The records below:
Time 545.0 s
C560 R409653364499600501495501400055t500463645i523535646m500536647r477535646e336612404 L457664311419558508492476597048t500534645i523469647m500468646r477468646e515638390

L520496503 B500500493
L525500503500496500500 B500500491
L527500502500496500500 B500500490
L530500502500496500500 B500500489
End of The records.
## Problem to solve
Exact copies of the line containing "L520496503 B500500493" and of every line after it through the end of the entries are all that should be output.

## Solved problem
L520496503 B500500493
L525500503500496500500 B500500491
L527500502500496500500 B500500490
L530500502500496500500 B500500489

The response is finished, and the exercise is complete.